Je savais peu de choses de son parcours comme adolescent et jeune homme. Un jour – je devais avoir 45 ans et il était alors à la retraite et vivant au Maroc à Meknès (maman étant morte assez jeune dans un accident de voiture) – je lui rendis visite et il m’a parlé spontanément de sa jeunesse et de son départ comme « fils pauvre » de la maison de son père (mon grand-père donc), qui était, selon lui, très sévère, exigent et peu affectueux. Sa vie de jeune homme - me disait-il -, se limitait en Kabylie, à être « au cul des chèvres et autre bétail » ; son avenir était bouché et il lui était douloureux de se résigner à ce futur-là… En accord avec son cousin, qui vivait dans les mêmes conditions, ils ont pris l’audace et leur courage pour aller chercher un avenir plus reluisant ailleurs… A pied, ils sont partis des montagnes de Kabylie avec quelques figues en poche pour rejoindre Oujda au Maroc et ensuite Casablanca où ils se sont engagés dans l’Armée Française. Vous pouvez imaginer des jours et des jours pour faire 1150 km avec la peur au ventre, craignant d’être arrêtés et emprisonnés, etc.

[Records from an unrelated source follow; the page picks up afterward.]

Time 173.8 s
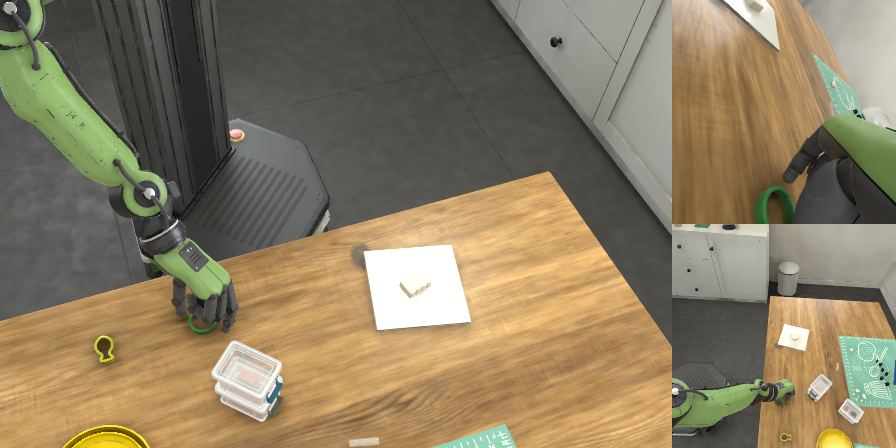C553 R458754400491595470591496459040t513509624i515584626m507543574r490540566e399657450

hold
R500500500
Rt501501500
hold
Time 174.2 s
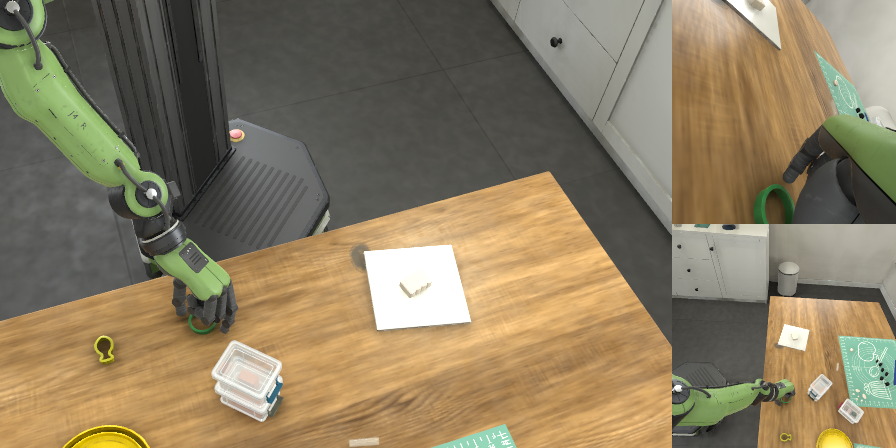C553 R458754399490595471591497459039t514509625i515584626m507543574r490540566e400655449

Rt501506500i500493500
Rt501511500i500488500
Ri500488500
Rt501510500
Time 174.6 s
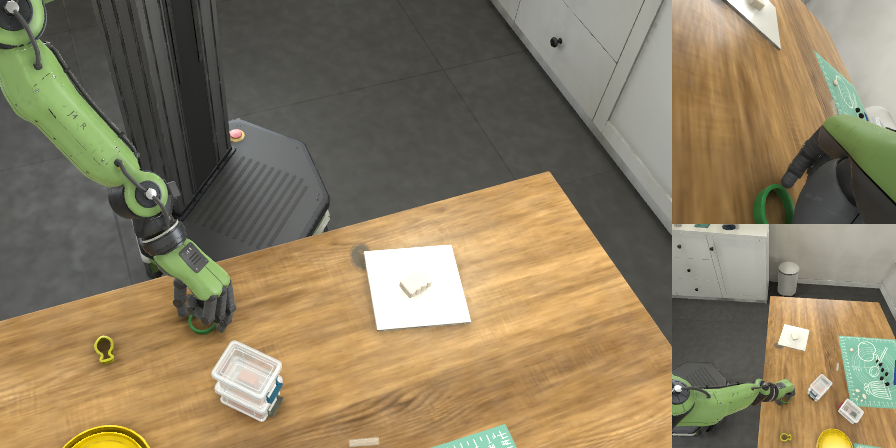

Pas de GPS, pas de portable et chaque personne croisée pouvez être un danger… Mon père a fait plusieurs années comme soldat de métier, participé, sans jamais en tirer gloire et toujours très discret sur ce passé, à des campagnes comme Monte-Cassino et autres batailles d’où beaucoup de ses camarades ne sont pas revenus. Il a rencontré maman et ils se sont mariés. Venir en France a été facile car il était ancien soldat de l’Armée Française. Il a construit sa vie de famille et obtenu un emploi comme employé municipal de la ville de Bollène en Provence où je suis né il y a 61 ans (c’est-à-dire hier !!)

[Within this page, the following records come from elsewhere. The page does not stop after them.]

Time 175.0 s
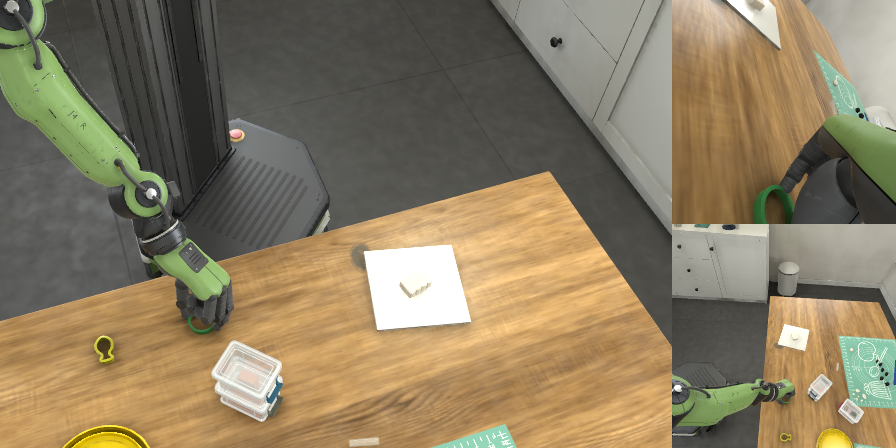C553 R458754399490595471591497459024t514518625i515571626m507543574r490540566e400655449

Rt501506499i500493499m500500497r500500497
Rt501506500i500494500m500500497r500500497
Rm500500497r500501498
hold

Pour terminer et rebondir sur le hasard et le bouddhisme, je suis né quand mon père avait 40 ans, moi-même j’ai eu un fils Léo qui est né alors que j’avais 40 ans. Papa lui aussi s’est détaché de son environnement familial pour devenir le « père riche », riche de son karma qu’il a lui-même façonné malgré les dures épreuves et durant sa longue retraite au Maroc où il est retourné, se satisfaisant de   sa retraite d’employé municipal et d’ancien soldat, d’une manière pour ce pays très confortable. Il a fini sa vie en « père riche » sur cette terre du Maghreb qu’il avait eu le courage de quitter comme « fils pauvre ».

Sans que je le sache, nous avions fait la même démarche du détachement… pour chercher et trouver notre voie.

Dernière chose. Quand il est mort, c’est moi, représentant la famille, qui suis allé le mettre en terre  à Meknès. Il y avait à cette époque au Maroc une horrible sécheresse qui pénalisait humains, animaux et végétation. Le soir, j’ai pris mon vol retour pour la France avec l’itinéraire Fès-Casablanca puis Casablanca-Marseille. Quand l’avion a décollé de Fès un orage très violent nous est tombé dessus et c’est après de fortes turbulences que nous avons atterri à Casablanca.

La Royal Air Maroc ce soir-là au regard des orages qui perduraient sur le Royaume a décidé de suspendre l’ensemble des vols jusqu’au lendemain. Nous avons été logés par la compagnie, et dans ma chambre d’hôtel, en faisant le gongyo du soir j’y ai vu un clin d’œil bienveillant du Bouddha et de Nichiren qui nous invitaient, père & fils, à rester encore quelques instants géographiquement ensemble. Et quel plus beau et malicieux « hoben » que d’avoir choisi la pluie, l’eau dont cette terre avait manqué si cruellement depuis plusieurs mois, eau source de vie comme l’Éveil du Bouddha.